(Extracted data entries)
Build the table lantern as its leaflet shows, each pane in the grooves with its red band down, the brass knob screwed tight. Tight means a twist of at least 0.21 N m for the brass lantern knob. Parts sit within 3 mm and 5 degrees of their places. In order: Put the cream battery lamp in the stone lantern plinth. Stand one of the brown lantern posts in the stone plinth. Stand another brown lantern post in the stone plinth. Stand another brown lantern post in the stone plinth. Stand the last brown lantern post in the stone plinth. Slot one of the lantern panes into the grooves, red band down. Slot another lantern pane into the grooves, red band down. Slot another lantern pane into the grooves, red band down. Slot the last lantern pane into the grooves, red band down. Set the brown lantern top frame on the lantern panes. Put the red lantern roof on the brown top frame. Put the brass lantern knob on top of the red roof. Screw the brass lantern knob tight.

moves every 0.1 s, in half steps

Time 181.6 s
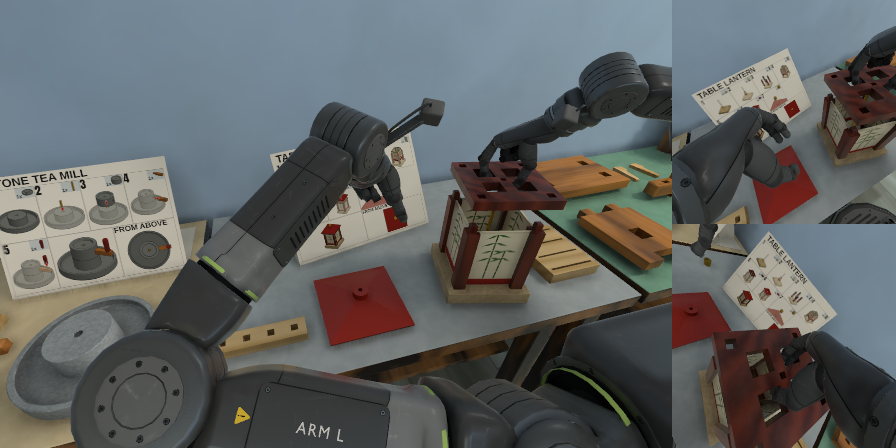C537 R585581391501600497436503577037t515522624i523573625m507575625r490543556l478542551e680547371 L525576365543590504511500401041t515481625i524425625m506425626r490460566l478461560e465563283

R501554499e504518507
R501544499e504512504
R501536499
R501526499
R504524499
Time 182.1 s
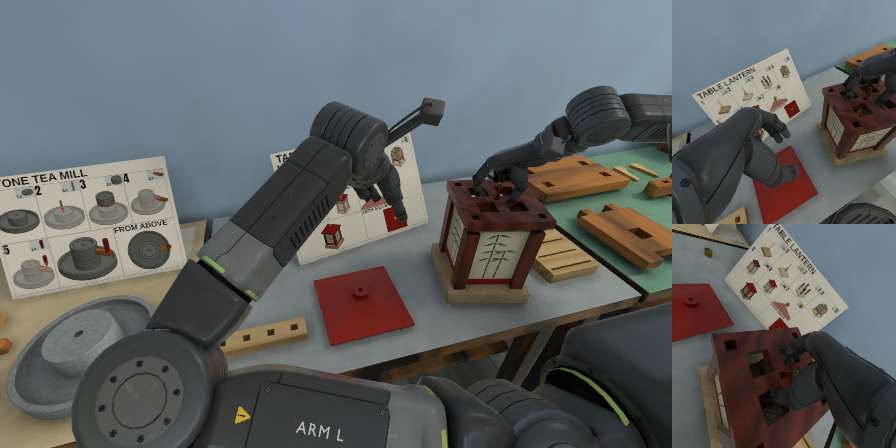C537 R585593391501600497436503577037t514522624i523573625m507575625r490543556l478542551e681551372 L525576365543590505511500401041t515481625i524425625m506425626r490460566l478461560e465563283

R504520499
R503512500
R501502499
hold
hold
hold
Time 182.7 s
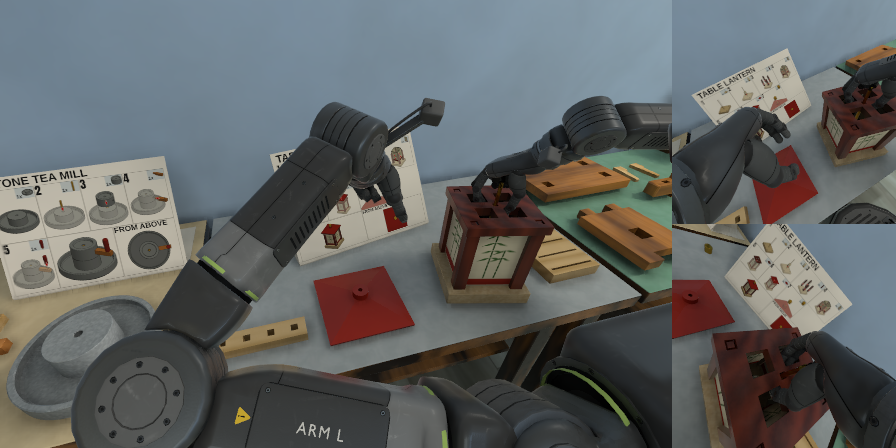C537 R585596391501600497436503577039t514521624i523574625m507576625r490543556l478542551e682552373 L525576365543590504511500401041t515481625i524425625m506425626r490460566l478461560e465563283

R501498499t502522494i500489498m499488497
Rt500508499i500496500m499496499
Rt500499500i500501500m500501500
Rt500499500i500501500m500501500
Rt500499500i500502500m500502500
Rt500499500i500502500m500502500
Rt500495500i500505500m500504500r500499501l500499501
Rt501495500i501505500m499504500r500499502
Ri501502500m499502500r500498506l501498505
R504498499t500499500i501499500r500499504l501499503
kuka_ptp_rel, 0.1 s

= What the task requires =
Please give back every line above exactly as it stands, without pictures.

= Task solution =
Build the table lantern as its leaflet shows, each pane in the grooves with its red band down, the brass knob screwed tight. Tight means a twist of at least 0.21 N m for the brass lantern knob. Parts sit within 3 mm and 5 degrees of their places. In order: Put the cream battery lamp in the stone lantern plinth. Stand one of the brown lantern posts in the stone plinth. Stand another brown lantern post in the stone plinth. Stand another brown lantern post in the stone plinth. Stand the last brown lantern post in the stone plinth. Slot one of the lantern panes into the grooves, red band down. Slot another lantern pane into the grooves, red band down. Slot another lantern pane into the grooves, red band down. Slot the last lantern pane into the grooves, red band down. Set the brown lantern top frame on the lantern panes. Put the red lantern roof on the brown top frame. Put the brass lantern knob on top of the red roof. Screw the brass lantern knob tight.

moves every 0.1 s, in half steps

Time 181.6 s
C537 R585581391501600497436503577037t515522624i523573625m507575625r490543556l478542551e680547371 L525576365543590504511500401041t515481625i524425625m506425626r490460566l478461560e465563283

R501554499e504518507
R501544499e504512504
R501536499
R501526499
R504524499
Time 182.1 s
C537 R585593391501600497436503577037t514522624i523573625m507575625r490543556l478542551e681551372 L525576365543590505511500401041t515481625i524425625m506425626r490460566l478461560e465563283

R504520499
R503512500
R501502499
hold
hold
hold
Time 182.7 s
C537 R585596391501600497436503577039t514521624i523574625m507576625r490543556l478542551e682552373 L525576365543590504511500401041t515481625i524425625m506425626r490460566l478461560e465563283

R501498499t502522494i500489498m499488497
Rt500508499i500496500m499496499
Rt500499500i500501500m500501500
Rt500499500i500501500m500501500
Rt500499500i500502500m500502500
Rt500499500i500502500m500502500
Rt500495500i500505500m500504500r500499501l500499501
Rt501495500i501505500m499504500r500499502
Ri501502500m499502500r500498506l501498505
R504498499t500499500i501499500r500499504l501499503
kuka_ptp_rel, 0.1 s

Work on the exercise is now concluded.